[Mpiwg-large-counts] Fwd: Re: Large Count - the principles for counts, sizes, and byte and nonbyte displacements

Wed Oct 9 12:44:20 CDT 2019

----- Forwarded Message -----
From: Rolf Rabenseifner <rabenseifner at hlrs.de>
To: HOLMES Daniel <d.holmes at epcc.ed.ac.uk>
Cc: Purushotham V. Bangalore <puri at uab.edu>, Martin Ruefenacht <m.a.ruefenacht at gmail.com>, Claudia Blaas-Schenner <claudia.blaas-schenner at tuwien.ac.at>, Jeff Squyres <jsquyres at cisco.com>, Anthony Skjellum <tony-skjellum at utc.edu>
Sent: Tue, 08 Oct 2019 20:12:18 +0200 (CEST)
Subject: Re: [Mpiwg-large-counts] Large Count - the principles for counts, sizes, and byte and nonbyte displacements

Hi all,

(Dan and Puri, on Sep. 23, I sent also a copy of my email to 
 Martin. For me it Looks like that he had no complains)

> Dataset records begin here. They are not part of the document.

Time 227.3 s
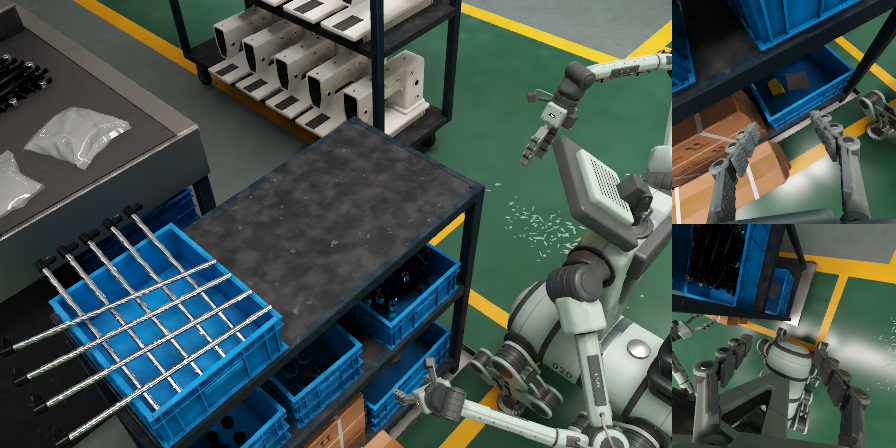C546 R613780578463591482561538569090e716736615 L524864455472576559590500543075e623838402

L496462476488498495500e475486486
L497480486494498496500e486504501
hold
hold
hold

All the rest of answers are inline below.

Best regards
Rolf

----- Original Message -----
> From: "HOLMES Daniel" <d.holmes at epcc.ed.ac.uk>
> To: "Rolf Rabenseifner" <rabenseifner at hlrs.de>
> Cc: "Purushotham V. Bangalore" <puri at uab.edu>, "Martin Ruefenacht" <m.a.ruefenacht at gmail.com>, "Claudia Blaas-Schenner"
> <claudia.blaas-schenner at tuwien.ac.at>, "Jeff Squyres" <jsquyres at cisco.com>, "Anthony Skjellum" <tony-skjellum at utc.edu>
> Sent: Monday, October 7, 2019 8:25:03 PM
> Subject: Re: [Mpiwg-large-counts] Large Count - the principles for counts, sizes, and byte and nonbyte displacements

> Hi Rolf,
> 
> Apologies - I have no record of this email arriving before today. This probably
> means that I am not a member of te mpiwg-large-counts email list, which seems
> somewhat sub-optimal.
>> 
>> To understand how big and large counts should be implemented in MPI-4,
>> it is important to understand the count, displacement and size model of in
>> MPI-3.1.
>> 
>> As long as we do not have a common understanding of MPI-3.1,
>> we will have problems to define MPI-4.
> 
> Agreed.
> 
>> Therefore my clear question, do we agree on the rules above?
> 
> In short, no.
> In addition, these rules are incomplete.
> Also, there are breaches in MPI-3.1 for most of these rules.
> 
> —
> 
> Below this point in this email, I attempt to cover some of the disagreements
> with your rules and I include a missing rule. However, this is not the sum
> total of the knowledge/experience gained in/by the WG. Some of the other WG
> members may wish to disagree and I expect that some points will generate
> further discussion.
> 
>> - an index into such an array, i.e., the number of an element.
>> Argument name / descriptions [Routine]:
>>  -- array_of_displacements / displacement ..., in multiples of oldtype extent
>>  (... integer) [MPI_TYPE_INDEXED]
>>  -- sdispls / integer array (of length group size). Entry j specifies the
>>  displacement ... [MPI_ALLTOALLV]
>> C-type in MPI-3.1: int
>> C-type in _l: MPI_Count
>
> The two examples you give are not the same. The array_of_displacements is a
> number, correct type MPI_Count (in C), as you state, because it is a “multiple
> of” <something>. 

It looks like, that for MPI_TYPE_INDEXED, you agreed.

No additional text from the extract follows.